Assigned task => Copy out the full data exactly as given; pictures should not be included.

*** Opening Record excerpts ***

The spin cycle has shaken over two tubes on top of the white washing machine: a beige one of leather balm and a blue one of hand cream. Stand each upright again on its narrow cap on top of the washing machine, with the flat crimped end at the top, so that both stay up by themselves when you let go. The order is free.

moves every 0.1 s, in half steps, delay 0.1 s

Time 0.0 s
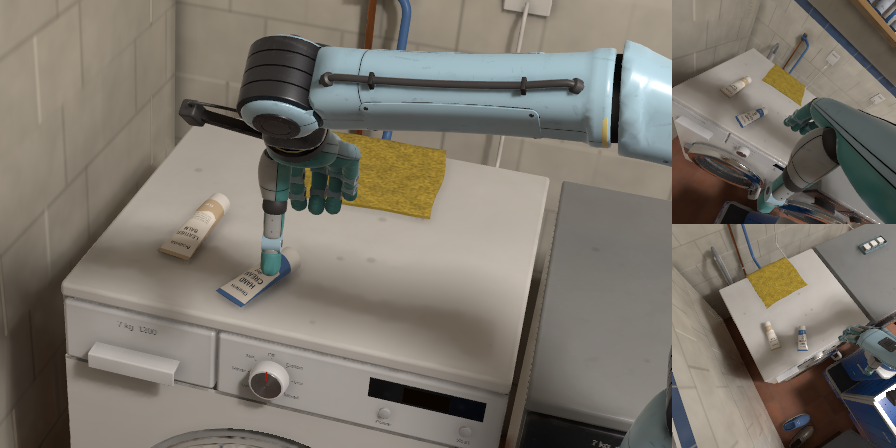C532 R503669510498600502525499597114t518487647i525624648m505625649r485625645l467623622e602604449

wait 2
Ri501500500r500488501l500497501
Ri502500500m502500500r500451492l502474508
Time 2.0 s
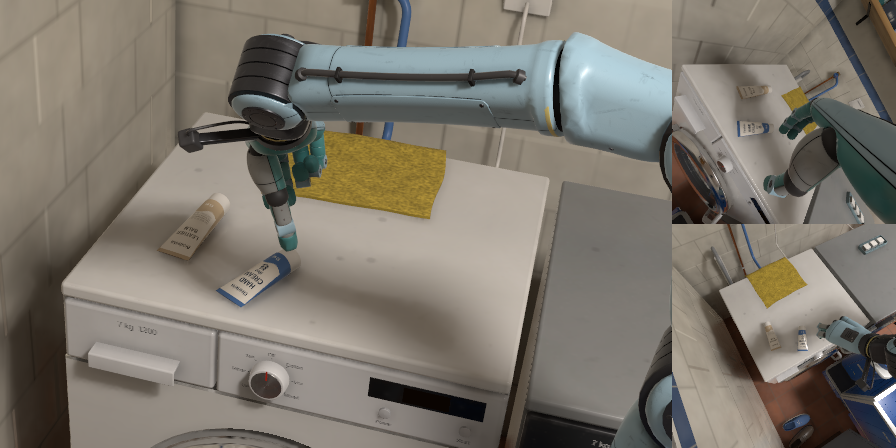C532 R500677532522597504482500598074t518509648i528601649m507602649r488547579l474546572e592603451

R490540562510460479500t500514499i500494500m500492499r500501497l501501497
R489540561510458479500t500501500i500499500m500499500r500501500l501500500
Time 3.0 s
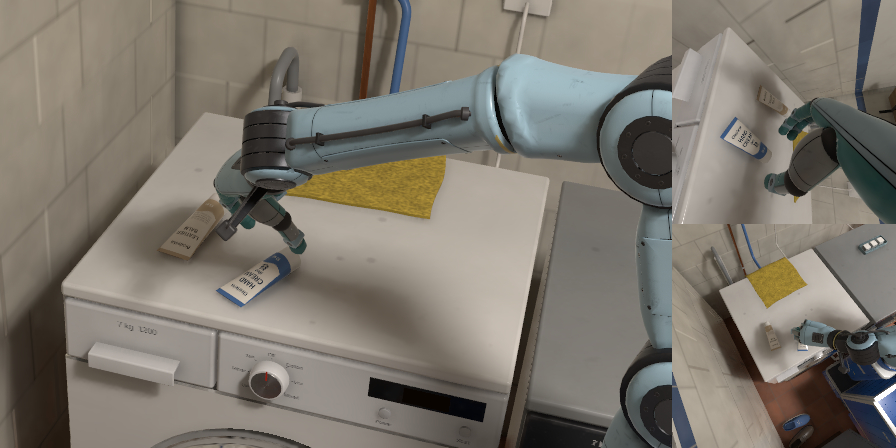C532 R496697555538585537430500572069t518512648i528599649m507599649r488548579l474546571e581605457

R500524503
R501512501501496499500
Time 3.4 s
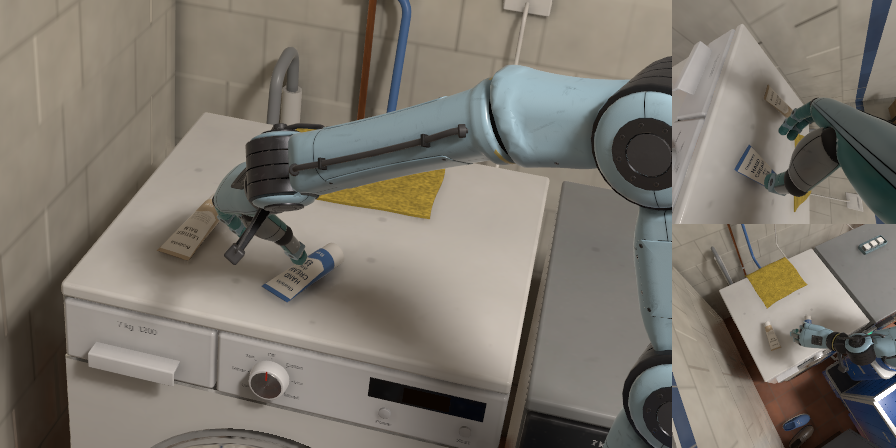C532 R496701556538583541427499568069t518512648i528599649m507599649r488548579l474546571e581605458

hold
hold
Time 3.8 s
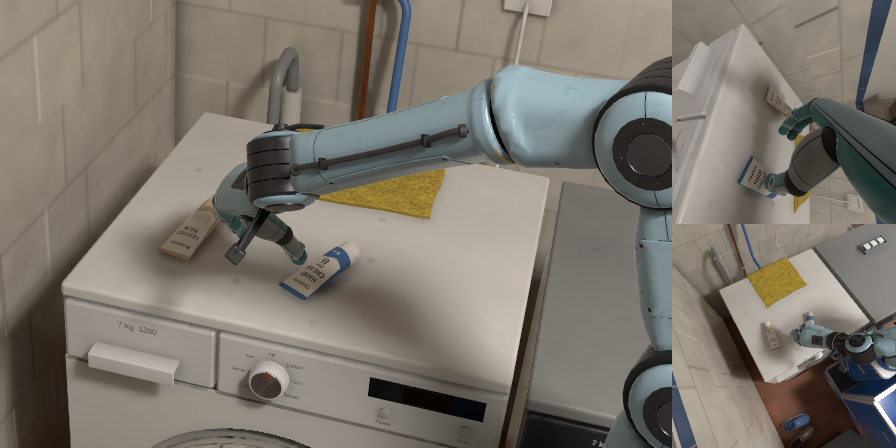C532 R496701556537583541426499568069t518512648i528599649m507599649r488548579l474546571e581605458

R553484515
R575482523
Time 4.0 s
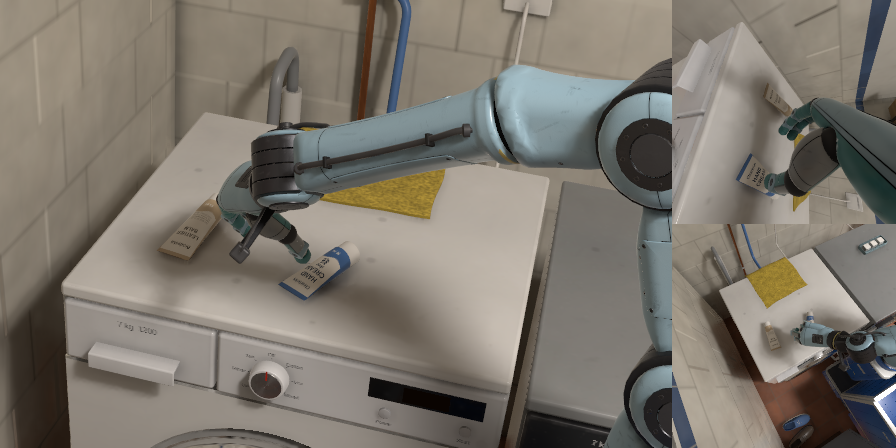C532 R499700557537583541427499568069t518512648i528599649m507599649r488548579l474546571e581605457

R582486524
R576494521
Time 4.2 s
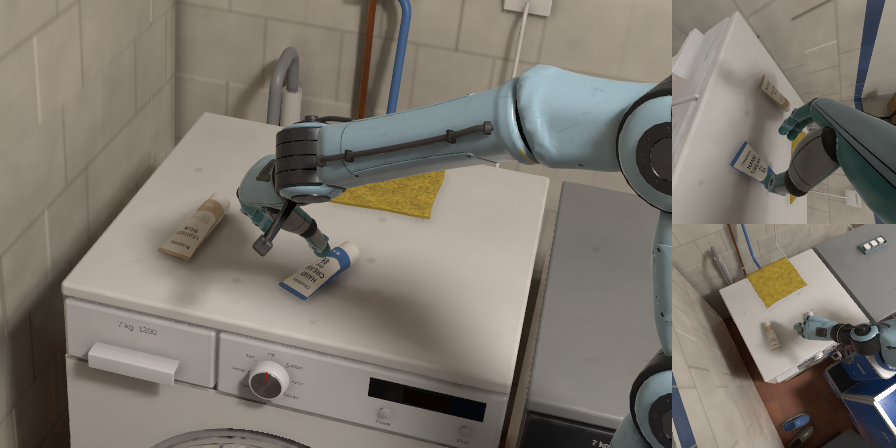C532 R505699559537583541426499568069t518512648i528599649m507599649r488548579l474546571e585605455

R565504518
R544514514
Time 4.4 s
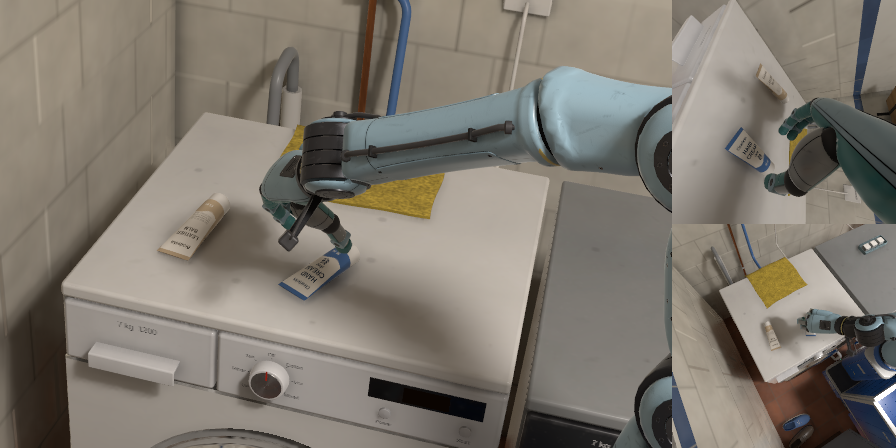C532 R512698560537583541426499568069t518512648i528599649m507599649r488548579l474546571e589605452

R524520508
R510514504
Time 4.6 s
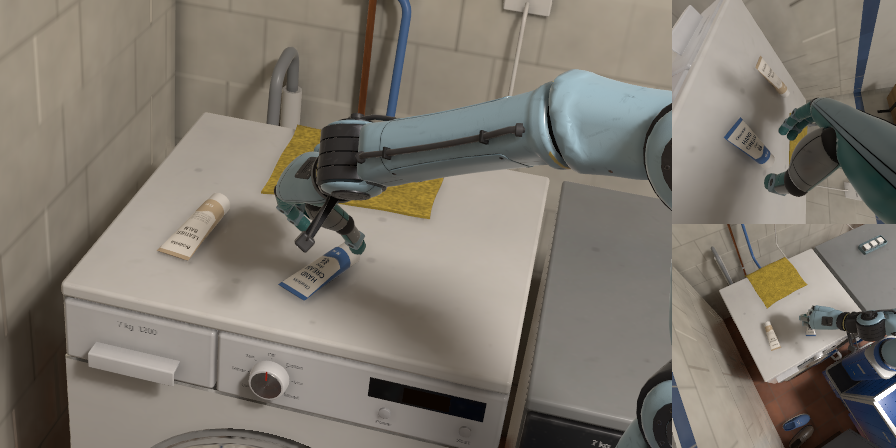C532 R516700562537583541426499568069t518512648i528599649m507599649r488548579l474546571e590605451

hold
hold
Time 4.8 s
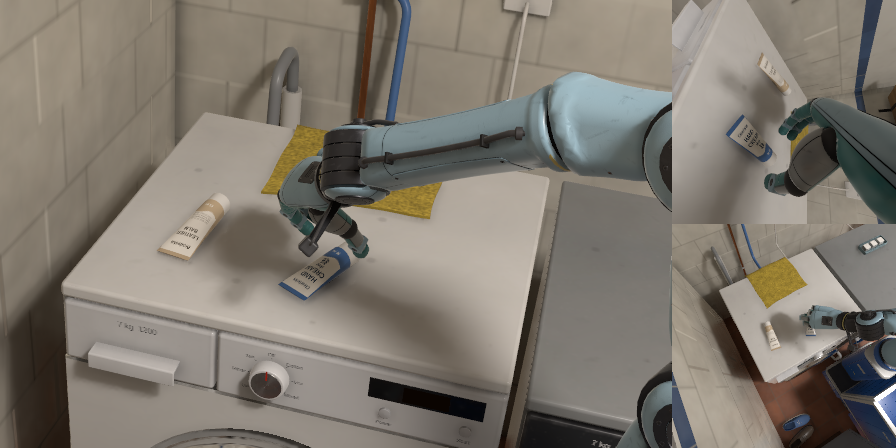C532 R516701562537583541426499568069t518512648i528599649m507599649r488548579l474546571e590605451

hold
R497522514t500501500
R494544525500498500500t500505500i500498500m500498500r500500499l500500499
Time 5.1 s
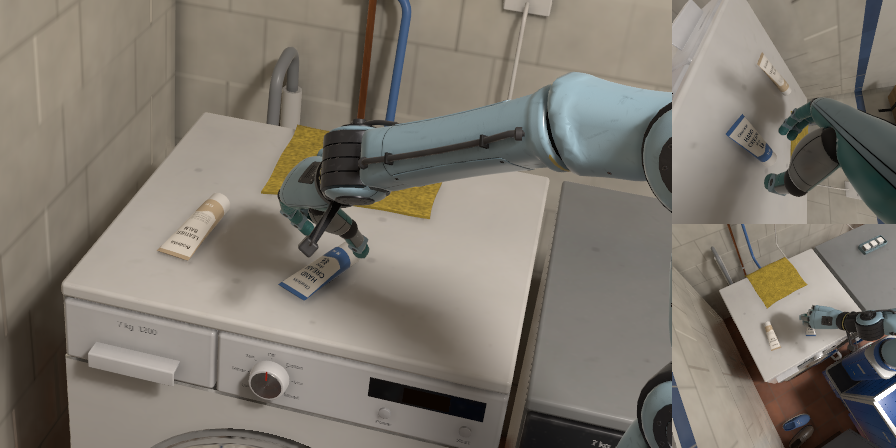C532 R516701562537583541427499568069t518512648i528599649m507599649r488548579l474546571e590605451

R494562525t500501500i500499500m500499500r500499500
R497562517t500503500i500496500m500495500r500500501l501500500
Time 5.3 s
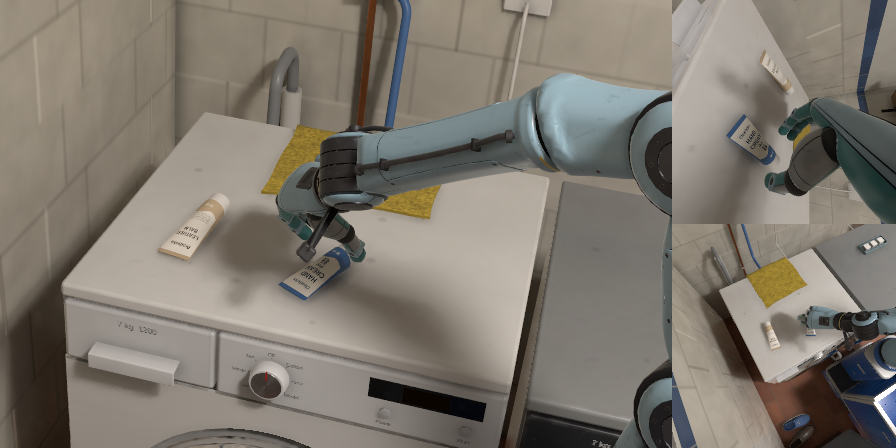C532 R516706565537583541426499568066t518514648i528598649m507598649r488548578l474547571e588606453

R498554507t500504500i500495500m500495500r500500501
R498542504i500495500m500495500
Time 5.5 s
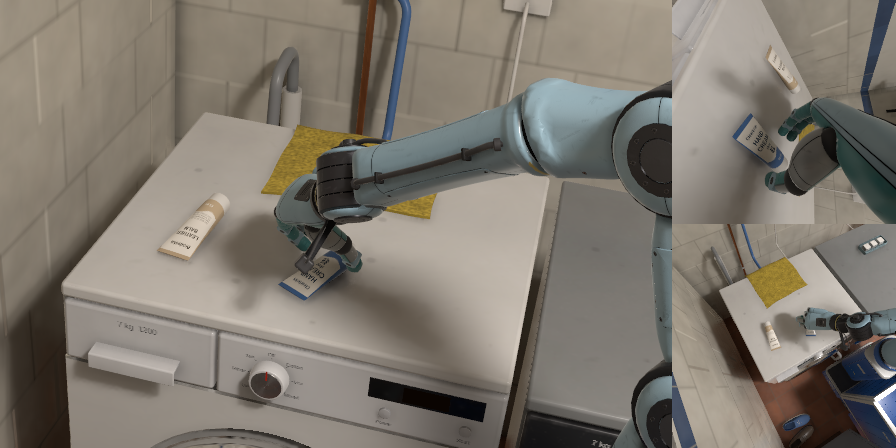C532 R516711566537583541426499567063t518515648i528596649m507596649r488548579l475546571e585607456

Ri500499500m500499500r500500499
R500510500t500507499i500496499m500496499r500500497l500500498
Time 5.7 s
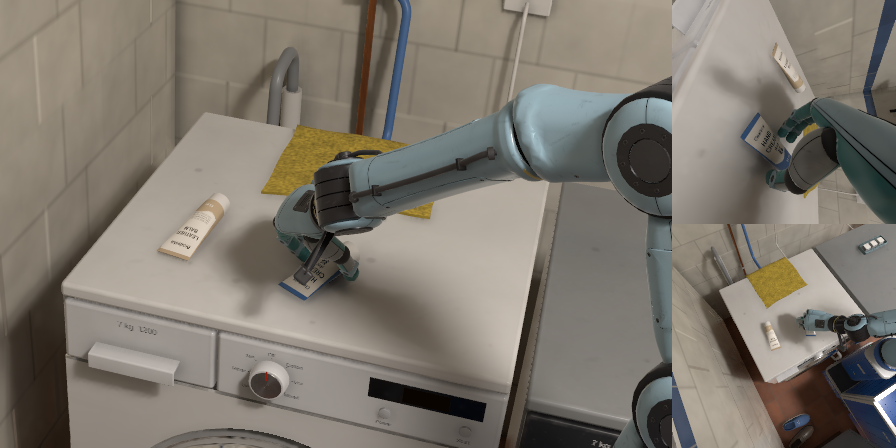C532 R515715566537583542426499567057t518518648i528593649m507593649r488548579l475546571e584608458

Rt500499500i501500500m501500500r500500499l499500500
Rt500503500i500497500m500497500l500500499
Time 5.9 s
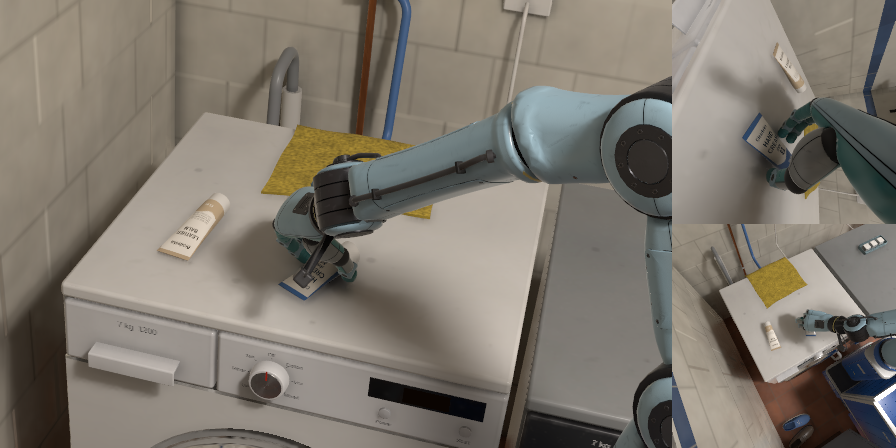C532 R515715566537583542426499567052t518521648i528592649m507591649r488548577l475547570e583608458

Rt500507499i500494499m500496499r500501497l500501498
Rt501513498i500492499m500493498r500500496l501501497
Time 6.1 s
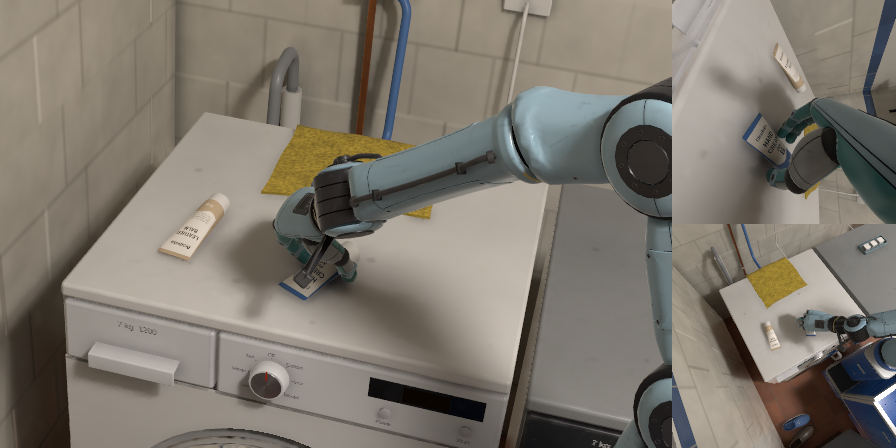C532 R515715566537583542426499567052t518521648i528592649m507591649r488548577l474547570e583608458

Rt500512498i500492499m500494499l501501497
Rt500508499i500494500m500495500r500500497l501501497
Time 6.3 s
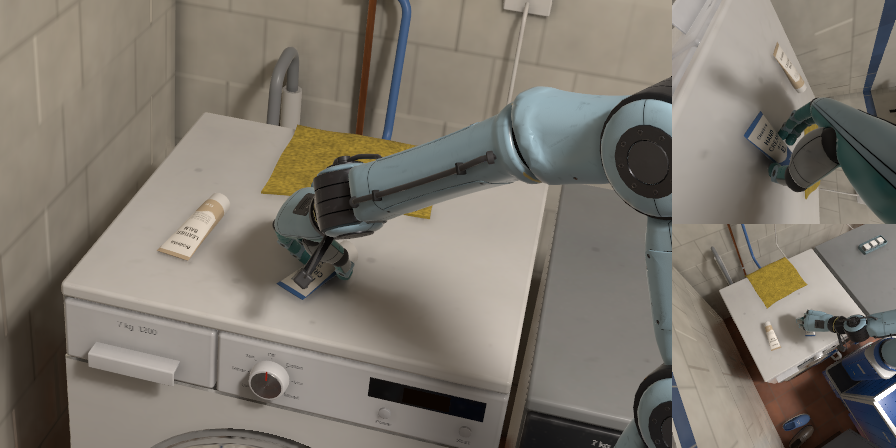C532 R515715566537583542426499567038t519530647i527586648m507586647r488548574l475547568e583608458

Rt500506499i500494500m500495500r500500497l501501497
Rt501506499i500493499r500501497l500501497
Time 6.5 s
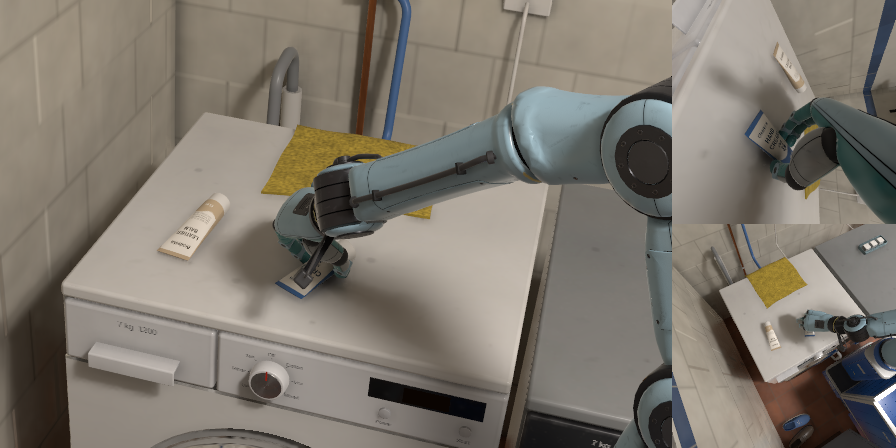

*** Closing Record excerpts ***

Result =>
The spin cycle has shaken over two tubes on top of the white washing machine: a beige one of leather balm and a blue one of hand cream. Stand each upright again on its narrow cap on top of the washing machine, with the flat crimped end at the top, so that both stay up by themselves when you let go. The order is free.

moves every 0.1 s, in half steps, delay 0.1 s

Time 0.0 s
C532 R503669510498600502525499597114t518487647i525624648m505625649r485625645l467623622e602604449

wait 2
Ri501500500r500488501l500497501
Ri502500500m502500500r500451492l502474508
Time 2.0 s
C532 R500677532522597504482500598074t518509648i528601649m507602649r488547579l474546572e592603451

R490540562510460479500t500514499i500494500m500492499r500501497l501501497
R489540561510458479500t500501500i500499500m500499500r500501500l501500500
Time 3.0 s
C532 R496697555538585537430500572069t518512648i528599649m507599649r488548579l474546571e581605457

R500524503
R501512501501496499500
Time 3.4 s
C532 R496701556538583541427499568069t518512648i528599649m507599649r488548579l474546571e581605458

hold
hold
Time 3.8 s
C532 R496701556537583541426499568069t518512648i528599649m507599649r488548579l474546571e581605458

R553484515
R575482523
Time 4.0 s
C532 R499700557537583541427499568069t518512648i528599649m507599649r488548579l474546571e581605457

R582486524
R576494521
Time 4.2 s
C532 R505699559537583541426499568069t518512648i528599649m507599649r488548579l474546571e585605455

R565504518
R544514514
Time 4.4 s
C532 R512698560537583541426499568069t518512648i528599649m507599649r488548579l474546571e589605452

R524520508
R510514504
Time 4.6 s
C532 R516700562537583541426499568069t518512648i528599649m507599649r488548579l474546571e590605451

hold
hold
Time 4.8 s
C532 R516701562537583541426499568069t518512648i528599649m507599649r488548579l474546571e590605451

hold
R497522514t500501500
R494544525500498500500t500505500i500498500m500498500r500500499l500500499
Time 5.1 s
C532 R516701562537583541427499568069t518512648i528599649m507599649r488548579l474546571e590605451

R494562525t500501500i500499500m500499500r500499500
R497562517t500503500i500496500m500495500r500500501l501500500
Time 5.3 s
C532 R516706565537583541426499568066t518514648i528598649m507598649r488548578l474547571e588606453

R498554507t500504500i500495500m500495500r500500501
R498542504i500495500m500495500
Time 5.5 s
C532 R516711566537583541426499567063t518515648i528596649m507596649r488548579l475546571e585607456

Ri500499500m500499500r500500499
R500510500t500507499i500496499m500496499r500500497l500500498
Time 5.7 s
C532 R515715566537583542426499567057t518518648i528593649m507593649r488548579l475546571e584608458

Rt500499500i501500500m501500500r500500499l499500500
Rt500503500i500497500m500497500l500500499
Time 5.9 s
C532 R515715566537583542426499567052t518521648i528592649m507591649r488548577l475547570e583608458

Rt500507499i500494499m500496499r500501497l500501498
Rt501513498i500492499m500493498r500500496l501501497
Time 6.1 s
C532 R515715566537583542426499567052t518521648i528592649m507591649r488548577l474547570e583608458

Rt500512498i500492499m500494499l501501497
Rt500508499i500494500m500495500r500500497l501501497
Time 6.3 s
C532 R515715566537583542426499567038t519530647i527586648m507586647r488548574l475547568e583608458

Rt500506499i500494500m500495500r500500497l501501497
Rt501506499i500493499r500501497l500501497
Time 6.5 s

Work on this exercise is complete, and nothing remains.